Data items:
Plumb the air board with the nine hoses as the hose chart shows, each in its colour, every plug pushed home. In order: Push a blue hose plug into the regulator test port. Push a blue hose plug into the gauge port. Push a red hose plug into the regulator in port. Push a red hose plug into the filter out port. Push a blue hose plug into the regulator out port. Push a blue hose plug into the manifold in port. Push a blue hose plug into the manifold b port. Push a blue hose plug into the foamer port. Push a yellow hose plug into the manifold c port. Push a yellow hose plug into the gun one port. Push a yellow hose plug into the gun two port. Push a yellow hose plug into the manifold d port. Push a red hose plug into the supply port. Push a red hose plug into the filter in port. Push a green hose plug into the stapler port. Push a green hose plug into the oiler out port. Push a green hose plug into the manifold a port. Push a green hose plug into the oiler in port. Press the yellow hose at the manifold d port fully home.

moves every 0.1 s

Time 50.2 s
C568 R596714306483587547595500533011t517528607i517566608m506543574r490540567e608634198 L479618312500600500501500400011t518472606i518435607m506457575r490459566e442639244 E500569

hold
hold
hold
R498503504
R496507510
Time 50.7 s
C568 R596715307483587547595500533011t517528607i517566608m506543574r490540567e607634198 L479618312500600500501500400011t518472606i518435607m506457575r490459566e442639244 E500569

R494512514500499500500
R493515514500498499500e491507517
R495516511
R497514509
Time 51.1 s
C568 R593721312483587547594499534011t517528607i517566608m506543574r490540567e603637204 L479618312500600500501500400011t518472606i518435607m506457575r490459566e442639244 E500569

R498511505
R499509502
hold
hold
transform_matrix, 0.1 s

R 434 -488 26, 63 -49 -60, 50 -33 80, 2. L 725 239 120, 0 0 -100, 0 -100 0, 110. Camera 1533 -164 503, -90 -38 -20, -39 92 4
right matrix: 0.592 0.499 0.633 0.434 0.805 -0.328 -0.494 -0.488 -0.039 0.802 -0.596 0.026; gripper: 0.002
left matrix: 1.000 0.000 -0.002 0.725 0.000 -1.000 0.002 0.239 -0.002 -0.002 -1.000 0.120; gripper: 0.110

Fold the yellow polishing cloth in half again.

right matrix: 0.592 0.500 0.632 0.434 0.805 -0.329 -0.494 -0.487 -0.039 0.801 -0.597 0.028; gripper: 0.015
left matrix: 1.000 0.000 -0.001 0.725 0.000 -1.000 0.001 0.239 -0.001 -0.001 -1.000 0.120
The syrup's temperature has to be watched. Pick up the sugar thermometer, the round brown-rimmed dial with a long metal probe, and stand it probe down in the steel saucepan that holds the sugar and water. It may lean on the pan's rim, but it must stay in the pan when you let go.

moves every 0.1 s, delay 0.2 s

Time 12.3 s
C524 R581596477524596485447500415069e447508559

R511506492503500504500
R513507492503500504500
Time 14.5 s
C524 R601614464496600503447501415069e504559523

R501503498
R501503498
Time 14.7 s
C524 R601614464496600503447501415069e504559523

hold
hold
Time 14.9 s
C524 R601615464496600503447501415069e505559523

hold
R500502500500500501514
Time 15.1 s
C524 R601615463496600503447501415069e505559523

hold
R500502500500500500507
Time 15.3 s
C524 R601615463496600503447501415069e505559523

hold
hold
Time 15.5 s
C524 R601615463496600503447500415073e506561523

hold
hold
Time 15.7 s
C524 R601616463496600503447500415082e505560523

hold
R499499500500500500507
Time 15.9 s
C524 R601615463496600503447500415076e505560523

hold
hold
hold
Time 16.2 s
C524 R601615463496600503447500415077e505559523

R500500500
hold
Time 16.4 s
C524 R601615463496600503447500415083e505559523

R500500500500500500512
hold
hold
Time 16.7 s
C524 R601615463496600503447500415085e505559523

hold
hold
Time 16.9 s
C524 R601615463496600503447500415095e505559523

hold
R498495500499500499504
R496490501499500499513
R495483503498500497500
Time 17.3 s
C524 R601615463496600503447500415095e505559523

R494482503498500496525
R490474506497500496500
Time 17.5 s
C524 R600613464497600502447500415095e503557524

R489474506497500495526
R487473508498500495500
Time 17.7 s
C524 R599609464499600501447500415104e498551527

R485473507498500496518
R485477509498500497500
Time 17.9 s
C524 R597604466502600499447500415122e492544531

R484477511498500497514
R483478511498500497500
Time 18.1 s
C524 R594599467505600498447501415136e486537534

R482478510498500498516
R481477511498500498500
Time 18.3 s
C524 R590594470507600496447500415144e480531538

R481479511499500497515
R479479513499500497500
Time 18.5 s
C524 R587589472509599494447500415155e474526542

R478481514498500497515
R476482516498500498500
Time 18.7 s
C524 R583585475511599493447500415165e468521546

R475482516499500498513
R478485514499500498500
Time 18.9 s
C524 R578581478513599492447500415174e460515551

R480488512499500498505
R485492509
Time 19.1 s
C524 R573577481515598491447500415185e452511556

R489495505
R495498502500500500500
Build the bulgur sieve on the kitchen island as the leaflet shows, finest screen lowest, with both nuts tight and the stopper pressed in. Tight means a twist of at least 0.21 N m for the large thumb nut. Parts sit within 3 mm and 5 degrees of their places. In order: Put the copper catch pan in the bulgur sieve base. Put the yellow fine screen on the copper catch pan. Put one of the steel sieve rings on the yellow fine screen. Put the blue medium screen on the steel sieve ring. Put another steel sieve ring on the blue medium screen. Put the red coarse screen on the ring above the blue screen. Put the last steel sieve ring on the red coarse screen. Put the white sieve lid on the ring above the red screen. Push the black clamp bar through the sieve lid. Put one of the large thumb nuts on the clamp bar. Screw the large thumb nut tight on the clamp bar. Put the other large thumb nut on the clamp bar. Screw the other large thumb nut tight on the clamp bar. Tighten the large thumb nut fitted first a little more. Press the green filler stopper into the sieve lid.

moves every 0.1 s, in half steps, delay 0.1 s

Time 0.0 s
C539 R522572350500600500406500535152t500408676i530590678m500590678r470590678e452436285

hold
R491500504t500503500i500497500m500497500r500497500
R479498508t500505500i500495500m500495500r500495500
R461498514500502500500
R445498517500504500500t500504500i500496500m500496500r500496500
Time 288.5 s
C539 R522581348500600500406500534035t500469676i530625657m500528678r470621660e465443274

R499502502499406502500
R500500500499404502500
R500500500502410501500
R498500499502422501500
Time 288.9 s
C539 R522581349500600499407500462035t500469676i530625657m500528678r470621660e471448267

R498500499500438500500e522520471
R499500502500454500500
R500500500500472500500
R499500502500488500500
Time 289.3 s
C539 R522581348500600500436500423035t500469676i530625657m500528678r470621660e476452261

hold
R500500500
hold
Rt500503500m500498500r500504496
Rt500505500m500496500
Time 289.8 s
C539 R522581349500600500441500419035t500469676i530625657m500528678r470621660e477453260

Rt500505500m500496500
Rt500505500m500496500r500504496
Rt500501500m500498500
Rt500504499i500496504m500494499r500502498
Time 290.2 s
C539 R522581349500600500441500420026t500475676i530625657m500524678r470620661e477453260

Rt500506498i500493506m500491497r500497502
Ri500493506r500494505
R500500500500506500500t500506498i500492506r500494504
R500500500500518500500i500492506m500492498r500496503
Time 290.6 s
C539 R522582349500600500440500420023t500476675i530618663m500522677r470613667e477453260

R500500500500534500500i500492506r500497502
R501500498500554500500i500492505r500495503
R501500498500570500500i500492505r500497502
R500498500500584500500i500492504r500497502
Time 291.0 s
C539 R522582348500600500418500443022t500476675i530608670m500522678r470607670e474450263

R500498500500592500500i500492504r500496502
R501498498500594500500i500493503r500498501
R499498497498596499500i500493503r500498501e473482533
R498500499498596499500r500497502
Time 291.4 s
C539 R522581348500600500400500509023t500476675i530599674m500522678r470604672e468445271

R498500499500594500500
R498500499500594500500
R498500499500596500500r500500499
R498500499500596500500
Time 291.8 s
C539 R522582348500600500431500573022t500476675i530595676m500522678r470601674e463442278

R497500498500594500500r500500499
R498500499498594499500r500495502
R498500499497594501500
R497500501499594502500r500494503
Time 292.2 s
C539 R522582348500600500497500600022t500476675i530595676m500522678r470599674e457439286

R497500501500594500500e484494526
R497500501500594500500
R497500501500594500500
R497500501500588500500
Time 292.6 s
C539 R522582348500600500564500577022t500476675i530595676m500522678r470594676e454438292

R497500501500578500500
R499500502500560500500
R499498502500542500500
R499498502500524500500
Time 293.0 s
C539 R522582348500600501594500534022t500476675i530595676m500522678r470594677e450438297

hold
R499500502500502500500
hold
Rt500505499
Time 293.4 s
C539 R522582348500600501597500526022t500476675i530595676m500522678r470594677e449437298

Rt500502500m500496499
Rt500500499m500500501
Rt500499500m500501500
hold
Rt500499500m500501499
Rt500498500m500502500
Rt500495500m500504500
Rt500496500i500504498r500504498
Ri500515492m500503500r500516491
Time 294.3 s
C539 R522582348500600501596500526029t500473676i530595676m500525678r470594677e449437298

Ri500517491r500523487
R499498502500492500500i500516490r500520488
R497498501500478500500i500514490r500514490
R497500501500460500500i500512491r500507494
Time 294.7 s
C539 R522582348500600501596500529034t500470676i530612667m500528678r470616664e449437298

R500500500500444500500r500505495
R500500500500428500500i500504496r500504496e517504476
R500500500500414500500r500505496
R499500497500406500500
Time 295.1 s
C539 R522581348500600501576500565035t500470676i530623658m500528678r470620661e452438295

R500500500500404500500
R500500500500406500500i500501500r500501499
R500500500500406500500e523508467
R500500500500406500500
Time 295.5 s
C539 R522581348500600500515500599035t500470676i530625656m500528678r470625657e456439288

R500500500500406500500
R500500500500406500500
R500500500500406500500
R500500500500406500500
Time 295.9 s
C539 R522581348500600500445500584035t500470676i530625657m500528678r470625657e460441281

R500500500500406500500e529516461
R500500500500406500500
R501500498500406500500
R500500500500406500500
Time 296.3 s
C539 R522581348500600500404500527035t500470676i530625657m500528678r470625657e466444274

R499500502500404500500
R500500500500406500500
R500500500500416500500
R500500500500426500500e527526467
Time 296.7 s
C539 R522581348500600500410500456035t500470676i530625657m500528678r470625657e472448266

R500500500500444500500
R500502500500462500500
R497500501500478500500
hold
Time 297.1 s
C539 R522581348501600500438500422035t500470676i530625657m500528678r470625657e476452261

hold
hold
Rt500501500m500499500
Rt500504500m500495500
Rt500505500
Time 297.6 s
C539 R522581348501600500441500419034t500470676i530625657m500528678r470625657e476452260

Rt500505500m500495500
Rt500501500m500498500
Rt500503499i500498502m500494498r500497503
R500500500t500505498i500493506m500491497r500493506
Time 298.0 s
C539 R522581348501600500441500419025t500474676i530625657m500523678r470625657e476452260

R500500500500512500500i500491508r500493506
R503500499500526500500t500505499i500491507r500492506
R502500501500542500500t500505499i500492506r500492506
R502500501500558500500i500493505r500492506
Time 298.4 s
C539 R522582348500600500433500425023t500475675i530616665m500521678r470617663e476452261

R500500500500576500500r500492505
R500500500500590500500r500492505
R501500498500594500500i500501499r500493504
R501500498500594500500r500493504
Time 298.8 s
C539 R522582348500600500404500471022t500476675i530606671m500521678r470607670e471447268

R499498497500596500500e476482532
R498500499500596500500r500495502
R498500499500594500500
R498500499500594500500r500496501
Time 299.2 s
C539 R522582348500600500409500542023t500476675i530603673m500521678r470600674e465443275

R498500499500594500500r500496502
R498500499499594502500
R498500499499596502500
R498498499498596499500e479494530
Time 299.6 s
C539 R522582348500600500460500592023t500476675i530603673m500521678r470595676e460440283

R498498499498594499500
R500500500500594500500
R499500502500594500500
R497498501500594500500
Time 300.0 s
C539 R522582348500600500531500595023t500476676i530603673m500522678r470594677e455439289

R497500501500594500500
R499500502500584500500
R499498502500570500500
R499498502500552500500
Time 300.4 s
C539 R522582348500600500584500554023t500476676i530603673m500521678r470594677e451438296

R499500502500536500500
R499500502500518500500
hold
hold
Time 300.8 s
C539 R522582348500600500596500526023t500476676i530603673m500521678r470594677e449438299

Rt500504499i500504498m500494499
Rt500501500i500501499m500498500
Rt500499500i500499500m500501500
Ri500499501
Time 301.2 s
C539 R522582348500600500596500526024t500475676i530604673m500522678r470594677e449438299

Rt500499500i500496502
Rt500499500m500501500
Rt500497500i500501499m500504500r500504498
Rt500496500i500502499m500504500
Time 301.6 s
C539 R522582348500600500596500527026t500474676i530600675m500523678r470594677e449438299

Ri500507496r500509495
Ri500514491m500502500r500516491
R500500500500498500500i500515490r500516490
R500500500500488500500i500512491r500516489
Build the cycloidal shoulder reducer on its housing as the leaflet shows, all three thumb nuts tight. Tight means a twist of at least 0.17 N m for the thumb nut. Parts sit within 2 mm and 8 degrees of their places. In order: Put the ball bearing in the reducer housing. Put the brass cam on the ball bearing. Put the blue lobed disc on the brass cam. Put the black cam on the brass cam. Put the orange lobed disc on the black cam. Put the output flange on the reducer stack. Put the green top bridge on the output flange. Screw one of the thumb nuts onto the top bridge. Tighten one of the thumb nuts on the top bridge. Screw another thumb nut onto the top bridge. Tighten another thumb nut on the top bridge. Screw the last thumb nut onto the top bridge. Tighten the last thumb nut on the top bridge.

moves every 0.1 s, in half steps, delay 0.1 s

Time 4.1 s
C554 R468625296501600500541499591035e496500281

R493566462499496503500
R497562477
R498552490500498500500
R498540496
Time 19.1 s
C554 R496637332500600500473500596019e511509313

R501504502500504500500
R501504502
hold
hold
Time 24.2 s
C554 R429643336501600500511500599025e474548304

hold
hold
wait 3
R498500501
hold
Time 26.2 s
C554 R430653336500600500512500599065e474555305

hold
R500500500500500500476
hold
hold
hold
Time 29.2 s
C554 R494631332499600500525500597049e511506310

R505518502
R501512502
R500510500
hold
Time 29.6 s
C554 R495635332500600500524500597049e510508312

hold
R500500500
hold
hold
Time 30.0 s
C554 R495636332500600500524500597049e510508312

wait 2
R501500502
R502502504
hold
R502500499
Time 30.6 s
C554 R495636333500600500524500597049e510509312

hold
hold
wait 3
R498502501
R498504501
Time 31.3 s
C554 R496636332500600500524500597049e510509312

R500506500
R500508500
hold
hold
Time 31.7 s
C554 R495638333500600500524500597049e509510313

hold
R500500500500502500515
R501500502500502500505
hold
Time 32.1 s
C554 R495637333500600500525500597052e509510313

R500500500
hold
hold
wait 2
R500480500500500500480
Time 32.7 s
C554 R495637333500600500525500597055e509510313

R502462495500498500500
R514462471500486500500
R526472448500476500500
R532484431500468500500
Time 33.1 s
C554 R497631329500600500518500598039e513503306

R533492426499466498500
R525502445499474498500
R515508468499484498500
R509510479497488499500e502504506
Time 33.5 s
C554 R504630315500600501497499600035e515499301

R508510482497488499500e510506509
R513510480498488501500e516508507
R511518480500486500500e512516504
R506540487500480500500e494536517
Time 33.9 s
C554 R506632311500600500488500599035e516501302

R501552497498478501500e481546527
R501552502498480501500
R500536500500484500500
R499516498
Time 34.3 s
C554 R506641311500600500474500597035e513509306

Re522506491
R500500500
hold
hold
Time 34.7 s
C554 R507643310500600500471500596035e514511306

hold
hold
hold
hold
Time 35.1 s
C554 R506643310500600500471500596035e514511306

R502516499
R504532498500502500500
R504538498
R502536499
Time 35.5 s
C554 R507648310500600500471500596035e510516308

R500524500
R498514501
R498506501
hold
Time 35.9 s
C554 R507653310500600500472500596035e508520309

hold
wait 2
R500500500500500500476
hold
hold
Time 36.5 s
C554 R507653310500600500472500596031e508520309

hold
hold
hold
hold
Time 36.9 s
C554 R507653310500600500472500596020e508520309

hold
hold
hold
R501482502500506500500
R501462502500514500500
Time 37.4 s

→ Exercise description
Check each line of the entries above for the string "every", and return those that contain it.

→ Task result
Plumb the air board with the nine hoses as the hose chart shows, each in its colour, every plug pushed home. In order: Push a blue hose plug into the regulator test port. Push a blue hose plug into the gauge port. Push a red hose plug into the regulator in port. Push a red hose plug into the filter out port. Push a blue hose plug into the regulator out port. Push a blue hose plug into the manifold in port. Push a blue hose plug into the manifold b port. Push a blue hose plug into the foamer port. Push a yellow hose plug into the manifold c port. Push a yellow hose plug into the gun one port. Push a yellow hose plug into the gun two port. Push a yellow hose plug into the manifold d port. Push a red hose plug into the supply port. Push a red hose plug into the filter in port. Push a green hose plug into the stapler port. Push a green hose plug into the oiler out port. Push a green hose plug into the manifold a port. Push a green hose plug into the oiler in port. Press the yellow hose at the manifold d port fully home.
moves every 0.1 s
moves every 0.1 s, delay 0.2 s
moves every 0.1 s, in half steps, delay 0.1 s
moves every 0.1 s, in half steps, delay 0.1 s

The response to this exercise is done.